The analysis of the results indicates that implementation of port scan mitigation technique helps in improvising the performance of the UTM device. It is observed that the use of customized port mitigation technique holds promising results and it is able to drop mostly all the TCP based SYN port scan attack packets which occur within 10 milliseconds. Significant level of improvement observed in CPU, Memory and Load Average where in the CPU usage decreased to 82%, the memory usage decreased to 64% and the load average came down to 4.2 after implementing the port scan mitigation technique in the UTM device. The packet loss is also getting decreased and reaches to 18% compared to 31% in the peak load condition after the implementation of port scan mitigation. The same port scan mitigation mechanism is applicable to all the models of the UTM devices.

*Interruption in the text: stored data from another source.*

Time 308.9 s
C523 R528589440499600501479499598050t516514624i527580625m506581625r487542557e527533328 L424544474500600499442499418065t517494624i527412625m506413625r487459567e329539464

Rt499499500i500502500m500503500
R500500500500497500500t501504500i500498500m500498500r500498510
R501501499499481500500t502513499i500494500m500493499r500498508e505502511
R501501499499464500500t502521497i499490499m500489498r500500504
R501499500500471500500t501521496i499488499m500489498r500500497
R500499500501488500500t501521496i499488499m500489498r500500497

The issue of detecting and mitigating the low rate port scan is still open because most of the current port scan detection methods are able to detect the port scan that occurs within the time of 5 milliseconds.

The limitation of the data sets in this work is that the port scan carried out on the known victim hosts on the test-bed network. It is more likely that in active networks, there could be more port scan activity going on to different systems, hence there is a scope of more research in the area of live/real networking.